The files themselves are similar to the layout examples in the previous section:
```
$ cat $XDG_CONFIG_HOME/xkb/symbols/custom
// map the Tilde key to nothing on the first shift level
partial alphanumeric_keys
xkb_symbols "bar" {
key <TLDE> { [ VoidSymbol ] };
};
$ cat $XDG_CONFIG_HOME/xkb/symbols/other
// map first key in bottom row (Z in the US layout) to k/K
partial alphanumeric_keys
xkb_symbols "baz" {
key <AB01> { [ k, K ] };
};
```
With these in place, a user may select any layout/variant together with
the "custom:foo" and/or "custom:baz" options.
## Discoverable layouts
**The below requires libxkbregistry as XKB lookup tool and does not work where
clients parse the XML file directly**.
The above sections apply only to the data files and require that the user knows
about the existence of the new entries. To make custom entries discoverable by
the configuration tools (e.g. the GNOME Control Center), the new entries must
also be added to the XML file that is parsed by libxkbregistry.
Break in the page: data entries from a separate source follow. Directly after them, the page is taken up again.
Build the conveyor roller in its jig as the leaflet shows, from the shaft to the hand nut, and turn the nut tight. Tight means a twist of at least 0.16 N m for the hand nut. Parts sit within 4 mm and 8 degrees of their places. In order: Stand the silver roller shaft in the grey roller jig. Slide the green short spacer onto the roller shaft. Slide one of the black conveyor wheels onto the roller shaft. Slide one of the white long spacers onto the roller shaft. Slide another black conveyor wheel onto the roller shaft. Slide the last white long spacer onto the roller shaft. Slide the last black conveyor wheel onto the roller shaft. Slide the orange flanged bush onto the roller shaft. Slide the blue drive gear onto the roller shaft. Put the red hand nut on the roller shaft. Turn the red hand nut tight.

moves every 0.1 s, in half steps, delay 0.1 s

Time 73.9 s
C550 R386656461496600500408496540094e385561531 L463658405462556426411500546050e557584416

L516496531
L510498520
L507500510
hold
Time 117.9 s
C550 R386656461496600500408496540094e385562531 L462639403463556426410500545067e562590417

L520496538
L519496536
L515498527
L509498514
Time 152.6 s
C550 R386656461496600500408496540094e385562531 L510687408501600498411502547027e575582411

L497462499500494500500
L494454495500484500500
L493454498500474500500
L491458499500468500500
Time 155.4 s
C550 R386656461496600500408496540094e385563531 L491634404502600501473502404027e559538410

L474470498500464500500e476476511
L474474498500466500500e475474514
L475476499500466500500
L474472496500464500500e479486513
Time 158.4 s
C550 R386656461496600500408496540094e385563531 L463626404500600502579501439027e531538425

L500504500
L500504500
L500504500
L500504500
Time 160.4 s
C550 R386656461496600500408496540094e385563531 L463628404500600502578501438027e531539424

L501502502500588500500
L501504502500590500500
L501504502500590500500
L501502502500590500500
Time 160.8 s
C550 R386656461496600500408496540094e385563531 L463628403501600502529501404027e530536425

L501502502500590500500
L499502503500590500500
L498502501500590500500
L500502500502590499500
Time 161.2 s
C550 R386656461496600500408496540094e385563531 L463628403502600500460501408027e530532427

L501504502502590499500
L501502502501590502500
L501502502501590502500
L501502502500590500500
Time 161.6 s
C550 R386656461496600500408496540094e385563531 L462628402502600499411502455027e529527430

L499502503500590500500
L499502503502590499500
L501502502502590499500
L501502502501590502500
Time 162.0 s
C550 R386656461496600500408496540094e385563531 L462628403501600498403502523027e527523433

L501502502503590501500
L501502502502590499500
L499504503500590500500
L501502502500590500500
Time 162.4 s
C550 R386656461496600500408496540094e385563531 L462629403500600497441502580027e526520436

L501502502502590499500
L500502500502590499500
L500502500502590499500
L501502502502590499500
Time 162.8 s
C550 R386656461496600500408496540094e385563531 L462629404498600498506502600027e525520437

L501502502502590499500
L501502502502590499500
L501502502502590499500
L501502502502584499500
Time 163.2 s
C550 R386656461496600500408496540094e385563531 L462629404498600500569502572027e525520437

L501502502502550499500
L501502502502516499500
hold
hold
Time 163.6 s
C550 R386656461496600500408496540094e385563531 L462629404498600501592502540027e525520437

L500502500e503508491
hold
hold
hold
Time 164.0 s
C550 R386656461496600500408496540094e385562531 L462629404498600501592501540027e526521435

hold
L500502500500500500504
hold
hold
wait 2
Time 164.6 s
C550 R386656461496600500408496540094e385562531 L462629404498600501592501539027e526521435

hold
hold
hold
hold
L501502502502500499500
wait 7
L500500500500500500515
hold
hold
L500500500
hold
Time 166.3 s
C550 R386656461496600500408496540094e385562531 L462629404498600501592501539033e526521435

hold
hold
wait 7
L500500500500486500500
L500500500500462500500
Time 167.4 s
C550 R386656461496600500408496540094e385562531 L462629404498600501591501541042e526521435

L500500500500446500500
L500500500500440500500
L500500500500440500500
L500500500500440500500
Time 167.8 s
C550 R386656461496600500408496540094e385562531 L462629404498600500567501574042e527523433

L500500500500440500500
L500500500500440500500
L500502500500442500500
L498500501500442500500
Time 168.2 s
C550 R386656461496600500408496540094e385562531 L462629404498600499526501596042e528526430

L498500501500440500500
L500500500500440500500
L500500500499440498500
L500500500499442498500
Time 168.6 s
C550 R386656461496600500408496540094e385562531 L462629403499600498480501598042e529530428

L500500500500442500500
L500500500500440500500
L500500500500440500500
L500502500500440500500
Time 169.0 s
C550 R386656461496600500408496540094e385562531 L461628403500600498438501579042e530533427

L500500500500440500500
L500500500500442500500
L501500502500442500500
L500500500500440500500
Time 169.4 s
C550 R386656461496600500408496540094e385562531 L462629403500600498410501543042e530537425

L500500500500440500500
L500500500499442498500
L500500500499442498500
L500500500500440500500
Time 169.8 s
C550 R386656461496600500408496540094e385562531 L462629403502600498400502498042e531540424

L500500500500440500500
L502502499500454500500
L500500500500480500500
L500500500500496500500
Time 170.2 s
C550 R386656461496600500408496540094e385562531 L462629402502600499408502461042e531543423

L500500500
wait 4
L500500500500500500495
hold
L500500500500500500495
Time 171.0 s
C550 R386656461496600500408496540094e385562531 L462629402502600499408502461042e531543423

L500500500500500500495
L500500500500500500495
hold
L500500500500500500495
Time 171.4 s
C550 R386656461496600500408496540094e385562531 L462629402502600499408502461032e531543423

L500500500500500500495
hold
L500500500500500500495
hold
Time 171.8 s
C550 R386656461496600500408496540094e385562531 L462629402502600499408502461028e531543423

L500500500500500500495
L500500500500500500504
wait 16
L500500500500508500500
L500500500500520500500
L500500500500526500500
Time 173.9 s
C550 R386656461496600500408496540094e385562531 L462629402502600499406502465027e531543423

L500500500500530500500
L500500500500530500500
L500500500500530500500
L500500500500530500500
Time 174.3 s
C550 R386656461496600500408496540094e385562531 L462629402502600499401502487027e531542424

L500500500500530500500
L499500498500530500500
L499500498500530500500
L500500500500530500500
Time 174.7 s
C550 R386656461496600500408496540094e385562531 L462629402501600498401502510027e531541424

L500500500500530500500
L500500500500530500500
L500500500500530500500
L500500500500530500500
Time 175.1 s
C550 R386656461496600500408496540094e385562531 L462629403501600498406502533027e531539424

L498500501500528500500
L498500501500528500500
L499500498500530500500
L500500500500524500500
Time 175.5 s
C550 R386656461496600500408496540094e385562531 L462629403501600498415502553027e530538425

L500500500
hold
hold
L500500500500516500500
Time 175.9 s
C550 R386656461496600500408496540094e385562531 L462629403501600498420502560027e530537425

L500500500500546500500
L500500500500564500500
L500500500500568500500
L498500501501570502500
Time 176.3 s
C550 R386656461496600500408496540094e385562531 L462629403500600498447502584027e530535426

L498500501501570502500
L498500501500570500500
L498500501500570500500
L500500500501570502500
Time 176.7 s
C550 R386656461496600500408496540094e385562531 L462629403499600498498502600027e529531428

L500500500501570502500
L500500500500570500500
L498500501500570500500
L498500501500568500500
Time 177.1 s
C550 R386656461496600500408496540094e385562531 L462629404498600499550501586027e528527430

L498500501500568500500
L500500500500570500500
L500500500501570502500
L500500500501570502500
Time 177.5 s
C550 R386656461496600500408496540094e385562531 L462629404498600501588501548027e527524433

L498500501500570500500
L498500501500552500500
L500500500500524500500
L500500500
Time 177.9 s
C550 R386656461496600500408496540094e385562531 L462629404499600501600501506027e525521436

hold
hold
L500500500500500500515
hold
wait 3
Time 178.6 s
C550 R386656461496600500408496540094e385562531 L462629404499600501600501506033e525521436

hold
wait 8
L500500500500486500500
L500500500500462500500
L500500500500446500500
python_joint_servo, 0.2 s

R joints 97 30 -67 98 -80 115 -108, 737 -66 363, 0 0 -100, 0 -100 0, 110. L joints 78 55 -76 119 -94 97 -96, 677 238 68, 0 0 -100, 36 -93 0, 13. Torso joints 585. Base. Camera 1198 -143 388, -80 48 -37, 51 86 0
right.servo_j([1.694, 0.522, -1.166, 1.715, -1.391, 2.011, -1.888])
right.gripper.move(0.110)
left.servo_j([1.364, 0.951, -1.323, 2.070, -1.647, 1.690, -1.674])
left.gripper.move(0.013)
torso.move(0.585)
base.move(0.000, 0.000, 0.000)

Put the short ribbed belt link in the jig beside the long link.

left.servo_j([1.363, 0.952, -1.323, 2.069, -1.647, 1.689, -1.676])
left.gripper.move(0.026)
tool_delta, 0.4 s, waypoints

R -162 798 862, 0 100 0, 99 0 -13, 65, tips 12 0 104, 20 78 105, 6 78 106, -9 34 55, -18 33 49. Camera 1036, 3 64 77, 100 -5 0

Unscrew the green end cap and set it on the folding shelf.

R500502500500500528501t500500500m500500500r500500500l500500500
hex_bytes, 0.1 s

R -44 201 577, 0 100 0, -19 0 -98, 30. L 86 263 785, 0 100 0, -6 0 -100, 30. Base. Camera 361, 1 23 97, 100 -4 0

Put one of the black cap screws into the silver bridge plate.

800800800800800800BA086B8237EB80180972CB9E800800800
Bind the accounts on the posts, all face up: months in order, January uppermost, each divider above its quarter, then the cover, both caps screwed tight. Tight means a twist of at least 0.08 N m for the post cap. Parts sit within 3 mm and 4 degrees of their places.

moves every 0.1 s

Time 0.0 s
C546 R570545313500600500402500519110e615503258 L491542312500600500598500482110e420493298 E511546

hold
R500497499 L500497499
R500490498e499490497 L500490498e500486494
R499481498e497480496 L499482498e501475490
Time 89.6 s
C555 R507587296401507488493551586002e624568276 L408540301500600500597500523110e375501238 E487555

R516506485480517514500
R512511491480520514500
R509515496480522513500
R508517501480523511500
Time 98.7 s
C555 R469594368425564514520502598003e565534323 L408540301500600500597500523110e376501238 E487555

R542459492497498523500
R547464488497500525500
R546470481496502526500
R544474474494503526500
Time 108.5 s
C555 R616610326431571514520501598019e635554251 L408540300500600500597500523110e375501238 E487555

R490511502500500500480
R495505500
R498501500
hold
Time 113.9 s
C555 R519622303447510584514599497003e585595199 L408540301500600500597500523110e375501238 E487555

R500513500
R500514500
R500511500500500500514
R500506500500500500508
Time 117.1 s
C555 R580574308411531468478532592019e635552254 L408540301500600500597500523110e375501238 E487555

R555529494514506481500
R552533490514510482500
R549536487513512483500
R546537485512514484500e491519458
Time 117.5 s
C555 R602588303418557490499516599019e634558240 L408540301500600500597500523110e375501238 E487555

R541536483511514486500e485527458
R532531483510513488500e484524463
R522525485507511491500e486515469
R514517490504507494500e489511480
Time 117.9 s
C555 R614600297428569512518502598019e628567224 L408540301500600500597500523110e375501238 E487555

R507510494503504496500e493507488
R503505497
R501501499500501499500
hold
In most cases,
this is the `evdev.xml` file in the rules directory. The example below shows the
XML file that would add the custom layout and custom options as outlined above
to the XKB registry:
```
$ cat $XDG_CONFIG_HOME/xkb/rules/evdev.xml
<?xml version="1.0" encoding="UTF-8"?>
<!DOCTYPE xkbConfigRegistry SYSTEM "xkb.dtd">
<xkbConfigRegistry version="1.1">
<layoutList>
<layout>
<configItem>
<name>banana</name>
<shortDescription>ban</shortDescription>
<description>Banana</description>
</configItem>
<variantList>
<variant>
<configItem>
<name>orange</name>
<shortDescription>or</shortDescription>
<description>Orange (Banana)</description>
</variant>
</variantList>
</layoutList>
<optionList>
<group allowMultipleSelection="true">
<configItem>
<name>custom</name>
<description>Custom options</description>
</configItem>
<option>
<configItem>
<name>custom:foo</name>
<description>Map Tilde to nothing</description>
</configItem>
</option>
<option>
<configItem>
<name>custom:baz</name>
<description>Map Z to K</description>
</configItem>
</option>
</group>
</optionList>
</xkbConfigRegistry>
```
The default behavior of libxkbregistry ensures that the new layout and options
are added to the system-provided layouts and options.
For details on the XML format, see DTD in `<datadir>/X11/xkb/rules/xkb.dtd`
and the system-provided XML files in `<datadir>/X11/xkb/rulies/xkb.dtd`.